They dispersed, leaving the booby trap set, and the ship invitingly unwatched. Depressed, Jim decided that not even a mouse could have crept into the open port without blowing the whole sky high.

Silence descended slowly on the yard. The men went, and the troops moved back, disappearing behind trees and hedges as the evening sun sank. In the empty yard the ship waited the return of its owner.



From his hiding place on top of the gantry Jalit reviewed his position. Awaking from a sleep so deep as to be almost a suspension of life, he had felt an abrupt rasping upon his ship’s hull. The vibration had ceased quickly, but was soon replaced by dull, thudding blows. A glance at the auto-mechanism records showed he had made planet-fall in a system other than that intended, and long before the scheduled time for awaking. Over the sub-radio he engaged in a burble of debate with his fellows. The anticipated expansion of their sun into a super-nova was still likely. Nowhere in the Ursa Minor group could be found a suitable planet. Therefore his search must go on. If the world he had reached in error was habitable, his companions would stream across space in their thousands of millions, to reach him. The initial auto-mechanism report on conditions had seemed favourable .... Perhaps so, Jalit agreed, but first he must investigate in person. He might find native species requiring elimination, or some difficulty so far unexpected.

The thudding had ceased. Silence returned, broken by occasional tapping, then a sense of motion. When all had again grown quiet he had opened the ship . . .

From his position on the gantry Jalit let his circle of awareness expand. The hot sun that had shone upon his back as upon a puddle of rainwater was ideal, and had revived him. Almost transparent, faintly blue, and flat as a tiny carpet, he had felt rings of fear and hate spread and move below, tangible as the great° fish swimming in the pools of his home world. The three pink dots whose interaction made up the centre of his awareness had glowed and weaved in intricate complexity within his transparent envelope, and for a little while he had been afraid.
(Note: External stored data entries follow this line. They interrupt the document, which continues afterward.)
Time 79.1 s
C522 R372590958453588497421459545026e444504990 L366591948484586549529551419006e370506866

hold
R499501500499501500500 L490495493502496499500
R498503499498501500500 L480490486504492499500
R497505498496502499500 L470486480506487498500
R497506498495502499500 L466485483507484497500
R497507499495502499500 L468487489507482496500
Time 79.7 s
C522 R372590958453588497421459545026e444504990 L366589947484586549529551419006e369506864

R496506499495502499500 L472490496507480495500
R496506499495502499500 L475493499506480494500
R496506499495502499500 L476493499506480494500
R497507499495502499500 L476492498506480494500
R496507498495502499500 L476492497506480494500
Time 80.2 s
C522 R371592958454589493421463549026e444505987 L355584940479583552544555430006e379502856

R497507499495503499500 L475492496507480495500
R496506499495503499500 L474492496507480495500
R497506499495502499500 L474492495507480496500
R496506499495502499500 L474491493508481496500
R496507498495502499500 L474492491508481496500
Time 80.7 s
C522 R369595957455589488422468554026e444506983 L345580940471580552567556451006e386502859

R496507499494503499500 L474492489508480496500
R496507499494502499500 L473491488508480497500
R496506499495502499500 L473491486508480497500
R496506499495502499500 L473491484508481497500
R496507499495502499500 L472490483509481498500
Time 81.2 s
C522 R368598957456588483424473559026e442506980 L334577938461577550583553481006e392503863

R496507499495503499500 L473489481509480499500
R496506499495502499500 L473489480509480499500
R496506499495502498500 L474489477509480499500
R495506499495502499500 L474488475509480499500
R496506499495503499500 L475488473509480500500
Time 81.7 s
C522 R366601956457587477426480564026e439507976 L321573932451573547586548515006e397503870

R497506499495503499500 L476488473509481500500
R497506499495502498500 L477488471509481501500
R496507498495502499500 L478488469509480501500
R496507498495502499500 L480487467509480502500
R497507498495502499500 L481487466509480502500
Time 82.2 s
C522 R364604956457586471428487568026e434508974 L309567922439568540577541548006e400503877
The fear had slowly gone, the bright dots subsided into accustomed patterns of thought. The creatures below the gantry were lowly, mere physical entities with rudimentary senses.

After a time the number of creatures increased and for long periods Jalit shut himself off from consciousness of them, and awareness of their terror and unease. Later, after he had slept, the swirling current of hate and fear had subsided. The natives had gone. He lay motionless, pulsating in and out the periphery of his consciousness. As it wavered and spread, sweeping back and forth, he saw that many of the natives waited behind remote clumps and lines of bushes and trees, their attention directed towards him.

He let his circle of awareness collapse, and crept along to the end of the gantry, extending over the girder a pseudopod adapted to ocular investigation. His vessel lay intact, apparently undamaged, and unguarded. Once inside, he could take it skywards at a velocity soon reaching many multiples of the speed of light.



He lay still, pink dots oscillating. First to decide if the planet were suitable for his species. Other travellers had gone to galaxies unutterably remote, and returned without favourable news. His duty must come first, personal safety second.

Using the ocular pseudopod, he flowed slowly down a vertical girder to the earth. The pseudopod revealed the inert physical world around him, discerning machinery stacked boards, and a long building in the fading light. Temperature, humidity, air and soil were ideal, he thought. Judging from the natives’ constructions and machinery, they would offer little useful opposition, as a species.

The sensation of the living trunks, still unsawn, all about him brought a great tranquillity into Jalit’s awareness. His companions would doubtless want the whole planet covered with forest. When emigration began, the thousands of huge ships would carry seedlings to plant, forerunners of mighty trees which would spring into five-hundred foot giants within a decade. His fellows would be enthusiastic about the early sub-radio reports, Jalit thought, and preparations would have begun.

He rested a while on a felled ash, absorbing the intangible vibration every tree emitted after solar irradiation. The black waves of fear and hate in the natives’ minds had gone and the deserted mill lay silent.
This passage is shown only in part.